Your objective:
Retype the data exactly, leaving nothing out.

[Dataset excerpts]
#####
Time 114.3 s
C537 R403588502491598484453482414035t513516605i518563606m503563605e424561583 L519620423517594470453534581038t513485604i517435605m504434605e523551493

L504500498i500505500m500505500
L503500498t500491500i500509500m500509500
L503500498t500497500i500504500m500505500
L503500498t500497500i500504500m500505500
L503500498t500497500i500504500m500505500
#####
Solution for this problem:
Time 114.3 s
C537 R403588502491598484453482414035t513516605i518563606m503563605e424561583 L519620423517594470453534581038t513485604i517435605m504434605e523551493

L504500498i500505500m500505500
L503500498t500491500i500509500m500509500
L503500498t500497500i500504500m500505500
L503500498t500497500i500504500m500505500
L503500498t500497500i500504500m500505500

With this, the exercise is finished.